Новосибирские критики обсудили громкую премьеру «Красного факела»
9 апреля секция критики Новосибирского отделения Союза театральных деятелей России собралась впервые в этом году. Вроде бы ковид наконец отступает, поэтому встречались не в «Зуме», а живьем.
Так пожелала председатель секции — заслуженный работник культуры РФ Валерия Лендова, которая возглавляет новосибирских критиков уже тридцать лет.
По ее словам, пьеса Марины Крапивиной публиковалась когда-то в «Современной драматургии», которую, к сожалению, сейчас мало кто читает, в том числе завлиты. Потому что, вместо того чтобы в сотый раз ставить «Три сестры» или набрасываться на Горького, стоит обратить внимание на современных писателей.
— Я подумала, что пьеса неплохая, ведь никто об этом не писал, — сказала Валерия Лендова.

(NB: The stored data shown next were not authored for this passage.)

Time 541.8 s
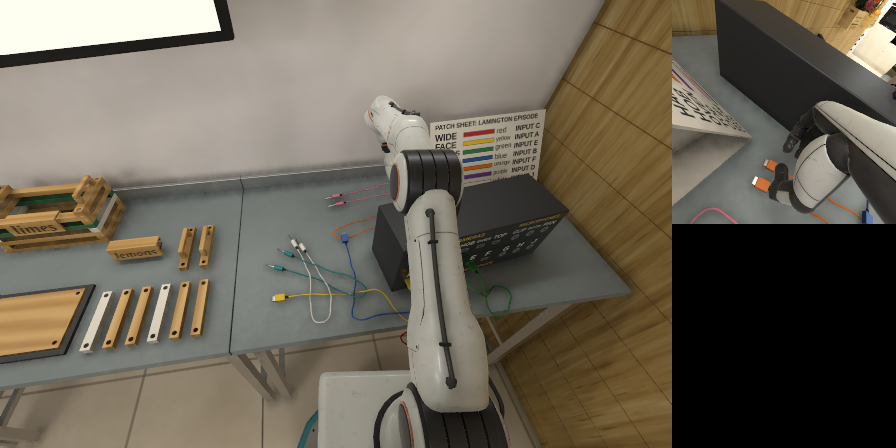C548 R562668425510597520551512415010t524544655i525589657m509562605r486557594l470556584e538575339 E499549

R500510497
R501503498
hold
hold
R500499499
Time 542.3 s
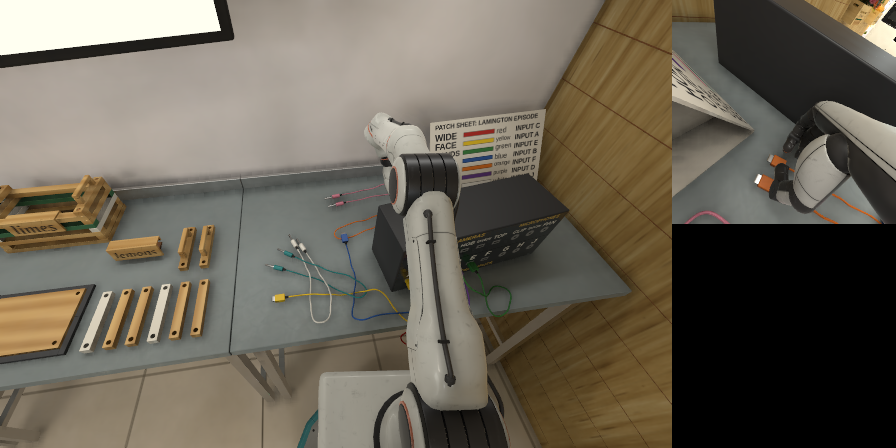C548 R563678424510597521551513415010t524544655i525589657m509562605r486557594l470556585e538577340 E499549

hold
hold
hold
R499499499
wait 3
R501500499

Пьеса Марины Крапивиной глубоко символична и для режиссера, должно быть, весьма привлекательна. Хотя бы потому, что историю о соцработнике, матери-одиночке Людмиле, затюканной начальством, графиком и собственными «клиентами», можно рассматривать как с бытовой, то есть социальной точки зрения, так и с метафизической. Ведь в пьесе, помимо современных реалий вроде супермаркетов и соцработников, присутствуют еще и, например, скандинавские боги.

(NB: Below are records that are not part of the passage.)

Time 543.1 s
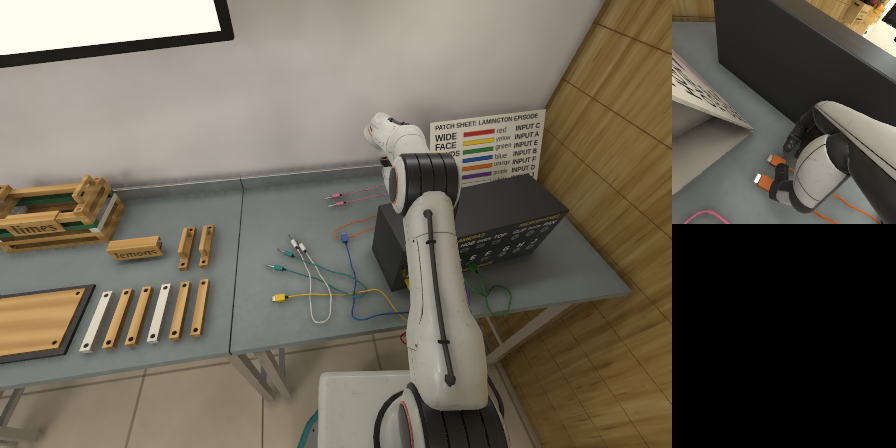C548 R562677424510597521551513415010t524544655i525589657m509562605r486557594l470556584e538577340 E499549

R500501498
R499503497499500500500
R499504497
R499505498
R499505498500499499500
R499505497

— Социальный работник — это ведь, по сути, проводник между миром мертвых и живых, — считает Наталья Дмитриева. — Сцена — это метафизический супермаркет, по которому мы постоянно ходим, выбирая еду, желания, образ жизни, навязанный рекламой. Людочка постоянно повторяет известную мантру: «Я счастлива, у меня все хорошо». И постоянно ходящий за ней оператор с камерой — это слепок нашего мира. Все мы сидим в инстаграме, тиктоке, фейсбуке. Цифровым телом мы все обросли очень сильно. Но через камеру может смотреть на нас, например, и Бог. Все это такая страшная сказка, а Людмила — это Красная Шапочка, идущая к бабушкам.
Фото Фрола Подлесного
Режиссер «Тайм-аута» Петр Шерешевский превратил спектакль во что-то среднее между оперой, танцем и реалити-шоу.
— Смотришь вроде бы на экран, все мелкие детали на экране крупно подаются во всем своем физиологизме и натурализме — Людмила бросает свою жизнь под ноги каким-то хищным тварям. В спектакле есть социальная критика, зритель по-своему вовлечен, — отметила Валерия Лендова. — Новый театр Юхананова и Серебренникова воюет с перевоплощениями, по сути — с театром Станиславского. Но считать Станиславского, который увлекался йогой и символизмом, каким-то отсталым? Это мы стали отсталыми — вот это да. С другой стороны, есть ли у нас в Новосибирске что-то похожее на «Тайм-аут»? Сначала это называлось авангардным театром. Потом — постдраматическим. Этот термин у нас уже прижился. А сейчас его называют перформативным. Автор пьесы уже как бы не нужен — с автором нужно бороться, так же следует откинуть конфликт, характер и драму. Правда, возвращаются к слову, которое постепенно начинает отстаивать свое место на сцене. А рядом с перформансом, док-театром и инклюзивным театром, как правило, стоят социальная критика и политика. Я понимаю, что театр должен развиваться, но все же для меня все это не совсем театр. Потому что нет перевоплощения, погружения в человека, попытки доузнать что-то о человеке и жизни.
Однако одно дело в сотый раз делать ремейк по пьесе классика, и совсем другое — взяться за сырой, свежий материал, созданный здесь и сейчас, и обработать его так, чтобы это стало интересно зрителю.
— У нас ведь как часто говорят? «Почему вы берете Чехова или Достоевского? Ставьте лучше современные пьесы и делайте с ними что хотите!» — сказала Нина Пашкова. — Вот режиссер взял современную пьесу и сделал с ней что хотел. То, что происходит на сцене, — это все-таки театр. А на сцене — такая архетипичная фигура для русского искусства, как маленький человек перед лицом жестокой жизни.